Lyla felt the trembling in Ada’s hands, their frailty, and wondered why it should be that all the strength of indomitable Great Aunt Ada should be running away so fast, like water through fingers.
‘Did you not think about the boxes for prisoners? Who were they really for? They were for Lovell, Lyla . . . For all of them, but mostly for Lovell. Let us pray, Lyla, that just one of them, out of all the thousands that we sent, just one of them arrived.’
Lyla, still staring at the grass, felt her lip begin to tremble as she whispered, ‘Where is he?’
‘We don’t know . . . That is . . . it’s
most unlikely . . . There is so much disease in those camps, so much hunger.’
Lyla shook herself and lifted her face to her aunt’s. ‘I don’t care. I don’t care about anything. I don’t care. I don’t care what’s happened to him.’
73
SIXTEEN
Lyla heard the wake-up bell and rolled over, burying her face in her pillow. Then, slowly, very slowly and cautiously, she rolled back again. There’d been a papery rustling sound at her feet when she’d moved. She wiggled her feet and heard it again, felt the weight of something on the bedspread. Warily she sat up and paused, confused to see a large ribboned package and a card.
Her birthday. Today was her sixteenth birthday.
Bucket was all bushy-tailed and most intrigued by the parcel that had appeared on the bed in the night, but Lyla stretched out to pick up the card: a collaged drawing – created by many hands – of Violet and Bucket and Ada, with Dandelions embroidered in pink wool across the sky and signed inside by every Garden Hill girl that was at Furlongs.
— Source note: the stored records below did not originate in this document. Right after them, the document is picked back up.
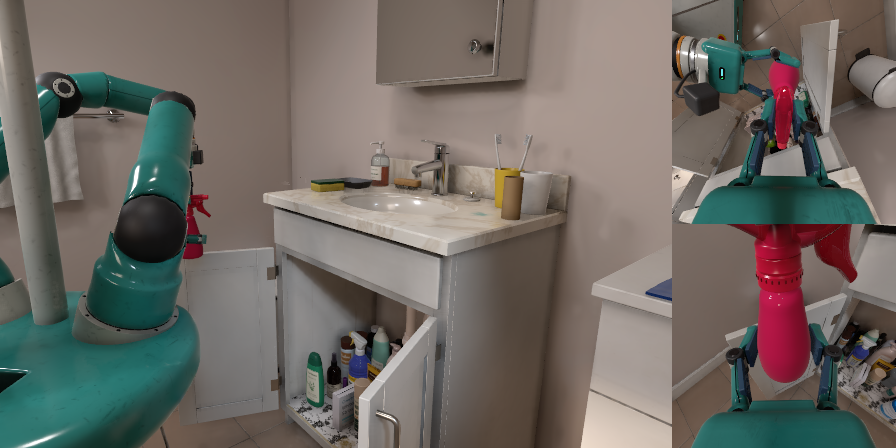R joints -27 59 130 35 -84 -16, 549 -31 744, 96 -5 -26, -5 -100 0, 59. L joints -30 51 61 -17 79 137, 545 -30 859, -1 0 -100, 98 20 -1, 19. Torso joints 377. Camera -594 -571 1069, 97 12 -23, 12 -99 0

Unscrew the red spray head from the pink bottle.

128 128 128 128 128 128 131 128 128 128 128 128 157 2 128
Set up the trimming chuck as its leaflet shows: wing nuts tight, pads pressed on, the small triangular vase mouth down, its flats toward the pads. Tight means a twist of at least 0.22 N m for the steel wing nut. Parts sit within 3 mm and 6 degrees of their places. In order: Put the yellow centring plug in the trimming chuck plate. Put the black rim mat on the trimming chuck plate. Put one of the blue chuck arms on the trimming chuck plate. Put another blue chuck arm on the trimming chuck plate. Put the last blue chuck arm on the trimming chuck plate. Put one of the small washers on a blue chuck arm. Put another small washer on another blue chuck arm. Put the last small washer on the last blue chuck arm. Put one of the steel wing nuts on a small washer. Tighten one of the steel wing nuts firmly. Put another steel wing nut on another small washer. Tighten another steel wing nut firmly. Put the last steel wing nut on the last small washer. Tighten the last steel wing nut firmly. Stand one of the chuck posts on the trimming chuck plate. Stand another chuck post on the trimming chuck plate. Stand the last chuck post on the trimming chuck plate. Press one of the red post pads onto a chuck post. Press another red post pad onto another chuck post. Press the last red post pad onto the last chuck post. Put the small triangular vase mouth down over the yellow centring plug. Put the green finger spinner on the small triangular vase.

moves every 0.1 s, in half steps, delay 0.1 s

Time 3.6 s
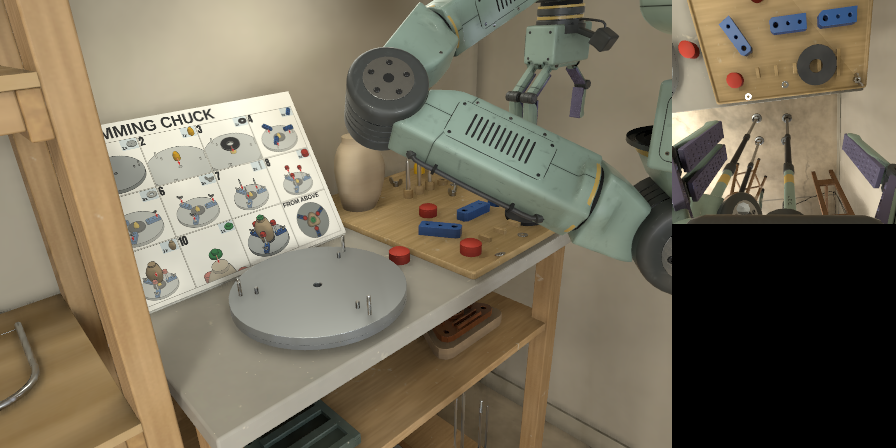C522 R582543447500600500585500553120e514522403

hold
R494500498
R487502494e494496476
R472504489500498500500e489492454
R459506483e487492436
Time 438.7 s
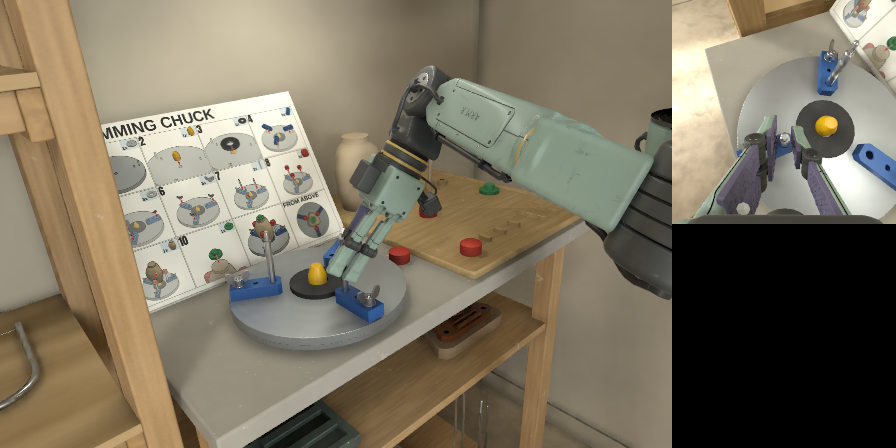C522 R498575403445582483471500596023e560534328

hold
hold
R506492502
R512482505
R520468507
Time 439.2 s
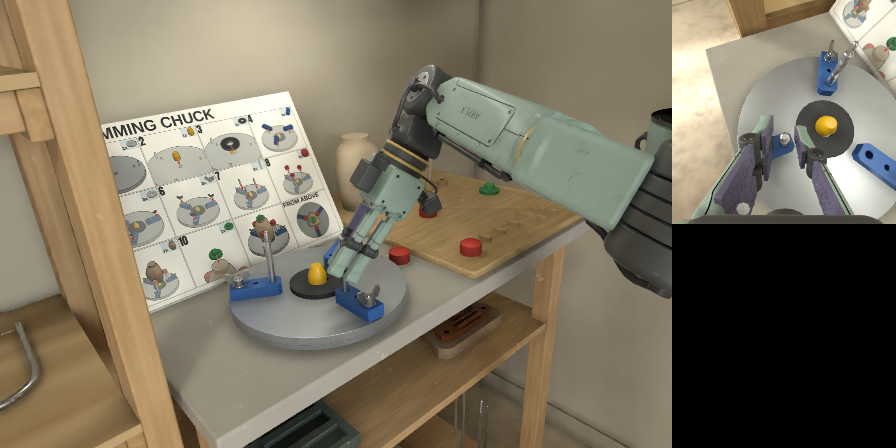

So much time and care had been lavished on the thing that tears started in Lyla’s eyes. After a while she put the card aside and fingered the parcel. With Bucket’s assistance, she undid the wrapping. Cat, for this was so thoughtful that it was surely Cat’s work, had gathered together a new school uniform, art paper that wasn’t brown, and a sock with a bell on it for Bucket.
Lyla lay back on her pillows, watching Bucket play with his sock and thinking how, having been so absent and withdrawn, she done so little to deserve such kindness.
She gazed out of the window, remembering that this was the fourth birthday she had spent at Furlongs. On each of those birthdays she’d waited by Trumpet and the mail tray. A card from Mother had never come. Not once. Today she would not wait for a letter. She had been given a beautiful card and a present and she would not so much as think of anything coming from Mother.
Lyla thought back over the years she’d spent at Furlongs, remembering how a birthday letter from Father had come, sooner or later one had always come, and always she’d waved it away. But today there’d be nothing from him. Perhaps there’d never be anything from him ever again. Lyla sat up and tensed. Those letters he’d sent, where were they? What had been done with them?